Jesuit Frs. James Rude, right, and Gregory Boyle in 2011 (Loyola High School Alumni Association)

Jesuit Frs. James Rude, right, and Gregory Boyle in 2011 (Loyola High School Alumni Association)

One of the CAM coordinators in 1972 was a student named Greg Boyle, who joined the Jesuits and as a scholastic later directed CAM himself. His vocation led after his ordination to following Rude as pastor at Delores Mission, and ultimately to founding Homeboy Industries — a service ministry that has brought new life to gang-ravaged neighborhoods and has brought Boyle worldwide acclaim.

The Gospel at the reunion Mass in April 2019 told the famous story of Thomas the Apostle, who had his doubts about the resurrection of Jesus. Boyle preached the homily that day, speaking in admiration for Rude and saying of St.

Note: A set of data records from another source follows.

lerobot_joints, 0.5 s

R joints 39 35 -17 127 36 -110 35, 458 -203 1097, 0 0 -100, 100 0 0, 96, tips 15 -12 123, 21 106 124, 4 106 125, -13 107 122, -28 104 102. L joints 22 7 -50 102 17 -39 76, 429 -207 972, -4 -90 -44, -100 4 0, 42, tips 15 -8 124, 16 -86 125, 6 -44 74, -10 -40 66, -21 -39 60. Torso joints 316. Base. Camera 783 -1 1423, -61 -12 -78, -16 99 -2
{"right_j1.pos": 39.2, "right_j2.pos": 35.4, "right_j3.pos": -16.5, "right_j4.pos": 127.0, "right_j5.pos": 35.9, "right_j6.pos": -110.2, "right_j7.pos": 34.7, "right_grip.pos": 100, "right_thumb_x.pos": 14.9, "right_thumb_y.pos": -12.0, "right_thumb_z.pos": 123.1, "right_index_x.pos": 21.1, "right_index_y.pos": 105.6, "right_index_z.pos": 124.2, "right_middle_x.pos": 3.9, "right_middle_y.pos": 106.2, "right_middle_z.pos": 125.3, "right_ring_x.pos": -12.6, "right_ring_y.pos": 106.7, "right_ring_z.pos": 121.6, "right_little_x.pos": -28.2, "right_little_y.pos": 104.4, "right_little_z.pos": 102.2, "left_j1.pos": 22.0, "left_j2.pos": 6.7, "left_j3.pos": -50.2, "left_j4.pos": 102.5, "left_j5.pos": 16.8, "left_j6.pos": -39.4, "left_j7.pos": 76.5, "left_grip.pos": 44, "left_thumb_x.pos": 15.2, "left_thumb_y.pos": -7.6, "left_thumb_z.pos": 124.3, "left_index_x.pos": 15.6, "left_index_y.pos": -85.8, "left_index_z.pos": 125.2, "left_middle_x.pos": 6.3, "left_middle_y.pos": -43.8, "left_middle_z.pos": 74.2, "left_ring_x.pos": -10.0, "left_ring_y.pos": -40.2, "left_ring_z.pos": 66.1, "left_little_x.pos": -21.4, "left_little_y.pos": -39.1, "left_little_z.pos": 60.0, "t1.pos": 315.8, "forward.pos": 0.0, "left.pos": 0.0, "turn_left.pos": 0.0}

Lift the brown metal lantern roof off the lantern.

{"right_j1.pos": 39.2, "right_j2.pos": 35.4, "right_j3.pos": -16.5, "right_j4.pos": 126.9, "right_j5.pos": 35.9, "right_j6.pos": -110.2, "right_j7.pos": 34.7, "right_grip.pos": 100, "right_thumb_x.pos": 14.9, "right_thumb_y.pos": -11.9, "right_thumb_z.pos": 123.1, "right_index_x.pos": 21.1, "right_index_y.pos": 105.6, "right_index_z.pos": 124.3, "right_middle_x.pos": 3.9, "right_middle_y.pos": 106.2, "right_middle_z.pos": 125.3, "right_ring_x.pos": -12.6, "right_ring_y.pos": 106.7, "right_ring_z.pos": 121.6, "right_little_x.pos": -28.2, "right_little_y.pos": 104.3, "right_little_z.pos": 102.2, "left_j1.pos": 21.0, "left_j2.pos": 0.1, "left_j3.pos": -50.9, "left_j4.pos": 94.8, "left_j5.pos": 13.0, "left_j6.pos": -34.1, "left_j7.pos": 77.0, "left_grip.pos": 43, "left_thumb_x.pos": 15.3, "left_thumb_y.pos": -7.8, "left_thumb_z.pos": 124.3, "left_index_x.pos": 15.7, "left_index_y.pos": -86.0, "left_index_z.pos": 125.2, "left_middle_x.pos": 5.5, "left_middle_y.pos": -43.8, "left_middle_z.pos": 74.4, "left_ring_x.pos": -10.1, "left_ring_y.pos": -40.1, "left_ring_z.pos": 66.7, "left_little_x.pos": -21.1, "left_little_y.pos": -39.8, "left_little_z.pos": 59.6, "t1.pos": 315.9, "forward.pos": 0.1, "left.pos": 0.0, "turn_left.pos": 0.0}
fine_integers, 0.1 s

Thomas, "Normally, he's the brunt of the 'Oh ye of little faith' message. But Thomas is my hero, because when everyone else was locked in that room — because they were terrified — Thomas was not there ... but outside ... in the streets ... where people of faith are supposed to be. There's the 'fear-based' church — locked in the room — then there is the 'love-based' church: in the streets, trying not to circle the wagons, but rather to widen the circle."

Rude died in his home after a brief illness. He is survived by his brother, Arthur, and nine nephews and nieces. His funeral Mass took place March 21 at the Sacred Heart Jesuit Center in Los Gatos.

[Patrick Whelan, a former NCR board member, is a pediatric specialist at UCLA and is on the Academic Advisory Board of the Institute for Advanced Catholic Studies at the University of Southern California. He was a CAM coordinator during Rude's last year at Loyola High School.]